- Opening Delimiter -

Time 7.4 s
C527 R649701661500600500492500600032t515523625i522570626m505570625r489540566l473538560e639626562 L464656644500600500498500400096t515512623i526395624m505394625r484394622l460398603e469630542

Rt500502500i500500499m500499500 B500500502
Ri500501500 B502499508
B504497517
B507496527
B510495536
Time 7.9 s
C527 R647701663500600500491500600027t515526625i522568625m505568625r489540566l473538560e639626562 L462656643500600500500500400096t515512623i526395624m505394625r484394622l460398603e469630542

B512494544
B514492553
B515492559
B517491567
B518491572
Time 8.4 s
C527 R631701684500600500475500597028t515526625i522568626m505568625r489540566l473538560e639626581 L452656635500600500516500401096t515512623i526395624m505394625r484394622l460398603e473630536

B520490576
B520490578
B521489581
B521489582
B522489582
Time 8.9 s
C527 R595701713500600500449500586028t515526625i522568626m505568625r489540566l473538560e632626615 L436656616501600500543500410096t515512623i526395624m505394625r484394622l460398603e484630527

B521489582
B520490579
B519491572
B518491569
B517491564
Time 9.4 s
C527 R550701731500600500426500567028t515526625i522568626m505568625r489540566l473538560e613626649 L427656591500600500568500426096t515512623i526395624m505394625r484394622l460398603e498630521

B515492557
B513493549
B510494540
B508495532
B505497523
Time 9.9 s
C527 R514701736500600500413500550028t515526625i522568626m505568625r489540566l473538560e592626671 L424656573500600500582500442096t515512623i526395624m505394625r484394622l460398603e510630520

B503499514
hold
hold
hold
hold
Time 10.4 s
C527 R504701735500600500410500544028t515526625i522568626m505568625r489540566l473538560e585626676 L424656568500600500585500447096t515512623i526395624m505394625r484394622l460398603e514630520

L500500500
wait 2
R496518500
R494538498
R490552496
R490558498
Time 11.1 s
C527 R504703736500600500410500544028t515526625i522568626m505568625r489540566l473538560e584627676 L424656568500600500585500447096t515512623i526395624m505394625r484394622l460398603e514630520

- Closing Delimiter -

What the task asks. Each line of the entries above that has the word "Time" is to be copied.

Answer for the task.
Time 7.4 s
Time 7.9 s
Time 8.4 s
Time 8.9 s
Time 9.4 s
Time 9.9 s
Time 10.4 s
Time 11.1 s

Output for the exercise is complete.